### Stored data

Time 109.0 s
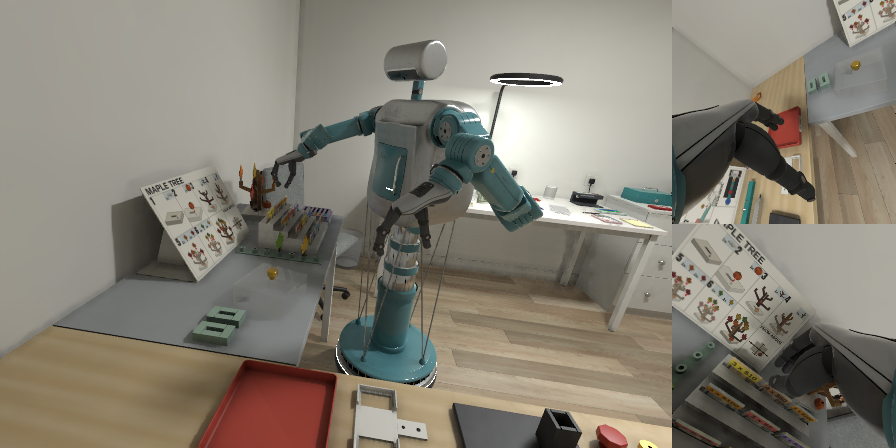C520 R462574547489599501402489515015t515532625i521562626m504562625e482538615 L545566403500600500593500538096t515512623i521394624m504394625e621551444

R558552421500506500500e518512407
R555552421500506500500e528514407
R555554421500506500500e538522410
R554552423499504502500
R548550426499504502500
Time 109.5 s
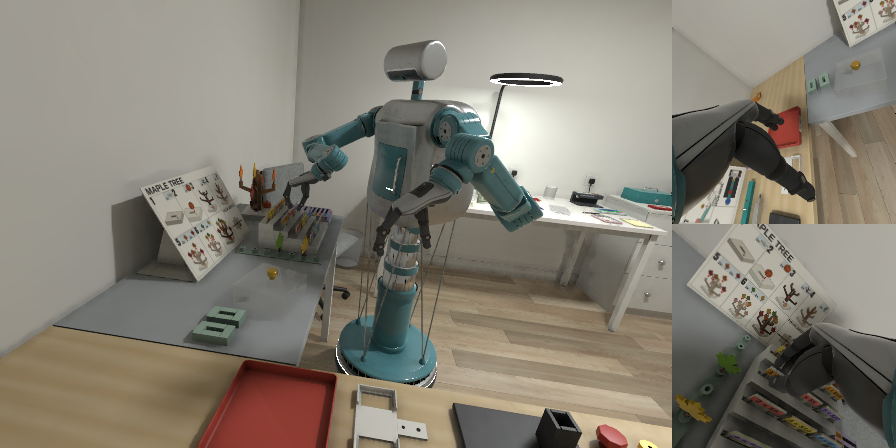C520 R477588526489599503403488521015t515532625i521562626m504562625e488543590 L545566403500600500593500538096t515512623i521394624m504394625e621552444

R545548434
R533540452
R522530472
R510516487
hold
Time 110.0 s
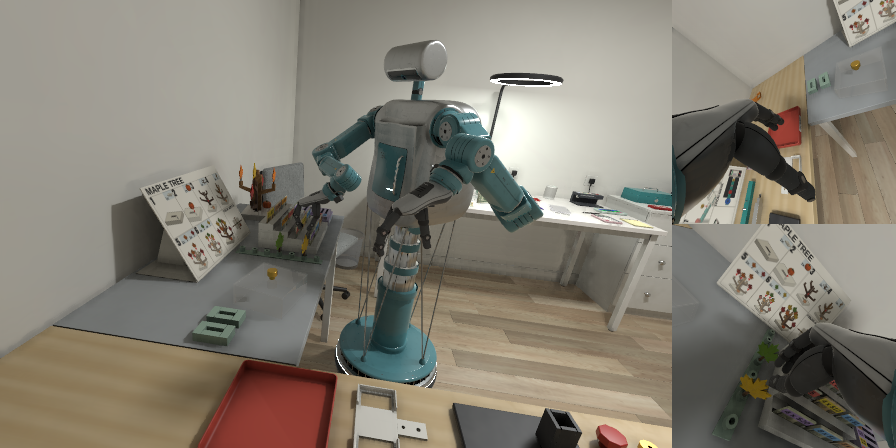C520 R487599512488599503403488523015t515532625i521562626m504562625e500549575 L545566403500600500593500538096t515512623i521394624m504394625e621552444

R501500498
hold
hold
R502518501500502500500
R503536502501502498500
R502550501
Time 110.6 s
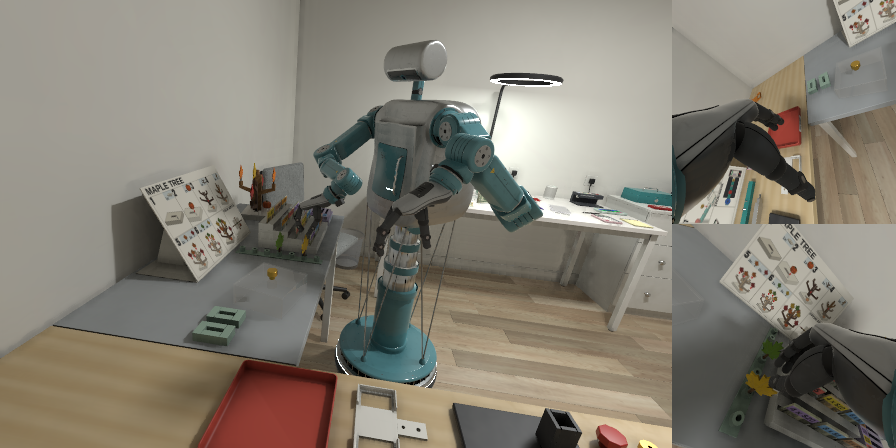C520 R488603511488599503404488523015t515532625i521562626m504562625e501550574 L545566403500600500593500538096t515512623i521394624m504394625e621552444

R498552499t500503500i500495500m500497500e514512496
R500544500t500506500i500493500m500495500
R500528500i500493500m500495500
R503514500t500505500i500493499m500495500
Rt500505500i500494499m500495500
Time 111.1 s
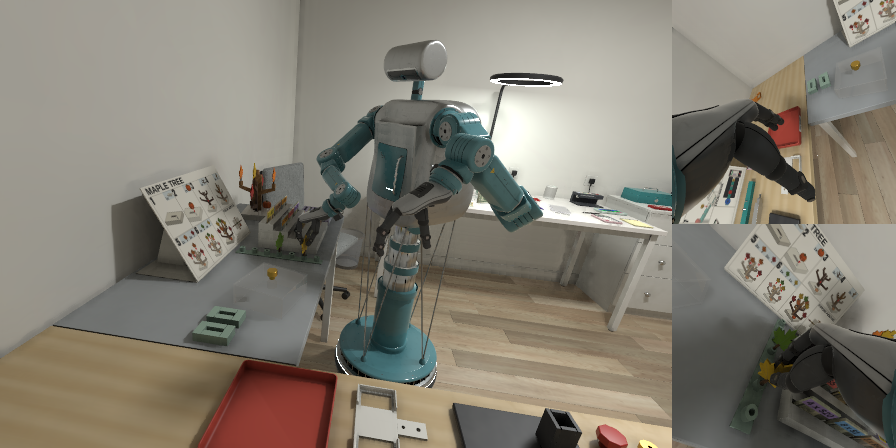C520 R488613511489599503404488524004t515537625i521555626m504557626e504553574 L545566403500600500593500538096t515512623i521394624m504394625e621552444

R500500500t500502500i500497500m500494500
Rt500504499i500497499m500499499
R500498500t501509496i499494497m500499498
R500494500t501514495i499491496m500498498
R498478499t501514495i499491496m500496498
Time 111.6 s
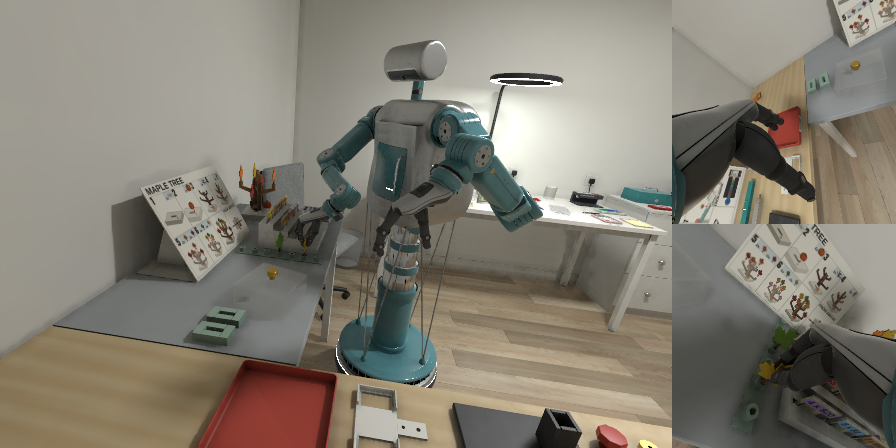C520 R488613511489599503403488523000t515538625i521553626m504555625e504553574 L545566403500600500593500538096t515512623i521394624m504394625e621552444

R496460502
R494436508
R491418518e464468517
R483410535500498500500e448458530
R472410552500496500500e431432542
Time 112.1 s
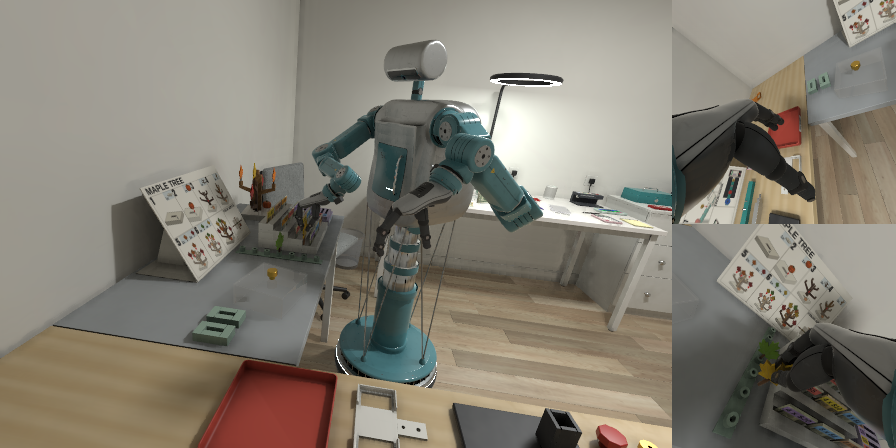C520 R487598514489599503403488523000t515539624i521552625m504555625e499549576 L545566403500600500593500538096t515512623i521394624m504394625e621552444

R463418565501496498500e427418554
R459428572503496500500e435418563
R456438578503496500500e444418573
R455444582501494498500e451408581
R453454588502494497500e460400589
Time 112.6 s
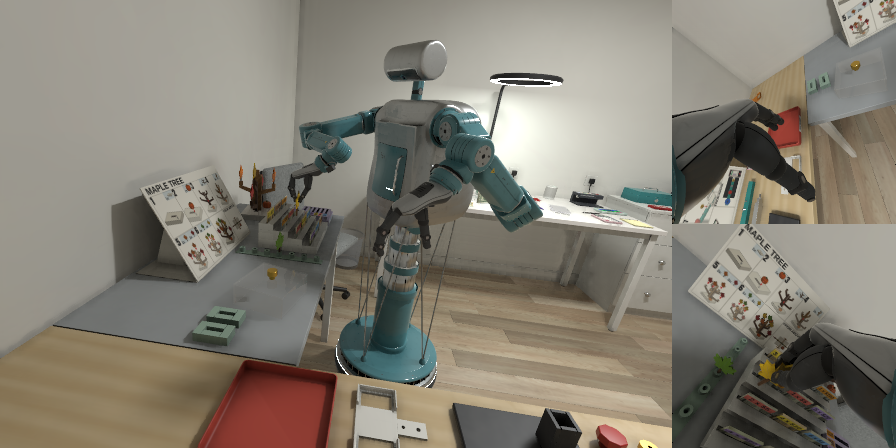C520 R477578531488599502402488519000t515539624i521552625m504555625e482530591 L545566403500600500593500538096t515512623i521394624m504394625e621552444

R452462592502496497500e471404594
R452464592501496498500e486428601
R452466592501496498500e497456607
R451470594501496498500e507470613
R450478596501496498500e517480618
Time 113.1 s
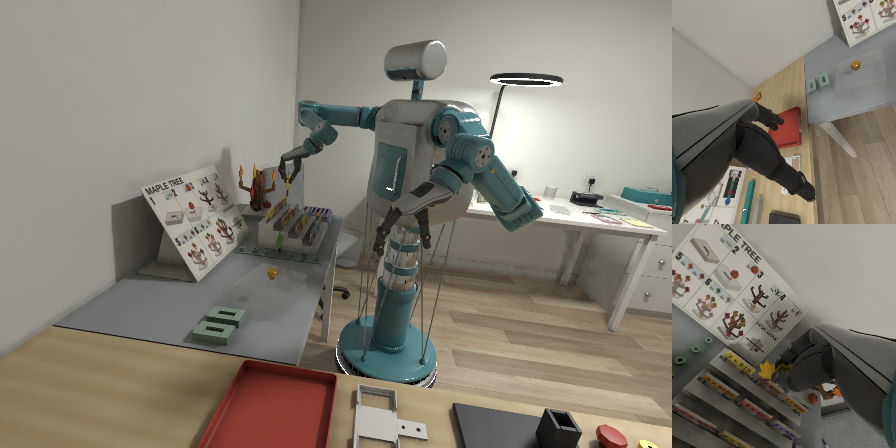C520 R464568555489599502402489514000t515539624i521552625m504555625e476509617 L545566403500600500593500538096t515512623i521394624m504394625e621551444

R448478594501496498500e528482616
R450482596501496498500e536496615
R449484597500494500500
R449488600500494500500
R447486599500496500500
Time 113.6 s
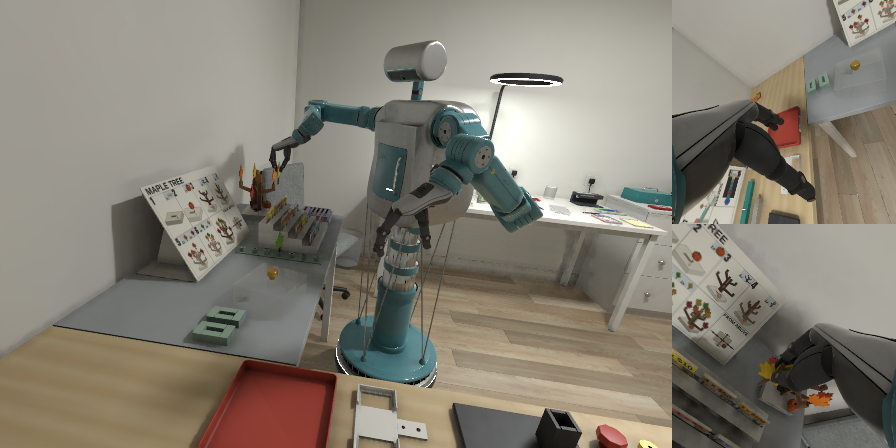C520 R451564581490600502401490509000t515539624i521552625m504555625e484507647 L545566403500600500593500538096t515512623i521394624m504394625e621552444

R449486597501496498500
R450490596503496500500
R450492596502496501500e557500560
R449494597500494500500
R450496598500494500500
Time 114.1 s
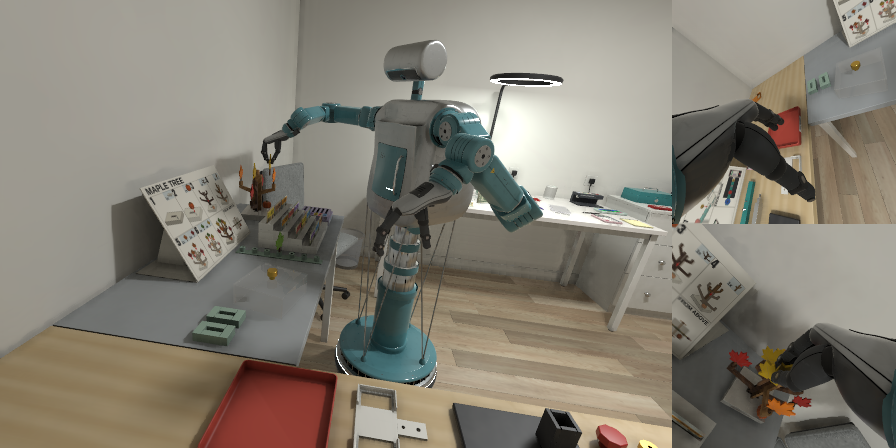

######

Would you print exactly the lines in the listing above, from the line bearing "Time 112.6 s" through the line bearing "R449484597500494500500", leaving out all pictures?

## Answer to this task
Time 112.6 s
C520 R477578531488599502402488519000t515539624i521552625m504555625e482530591 L545566403500600500593500538096t515512623i521394624m504394625e621552444

R452462592502496497500e471404594
R452464592501496498500e486428601
R452466592501496498500e497456607
R451470594501496498500e507470613
R450478596501496498500e517480618
Time 113.1 s
C520 R464568555489599502402489514000t515539624i521552625m504555625e476509617 L545566403500600500593500538096t515512623i521394624m504394625e621551444

R448478594501496498500e528482616
R450482596501496498500e536496615
R449484597500494500500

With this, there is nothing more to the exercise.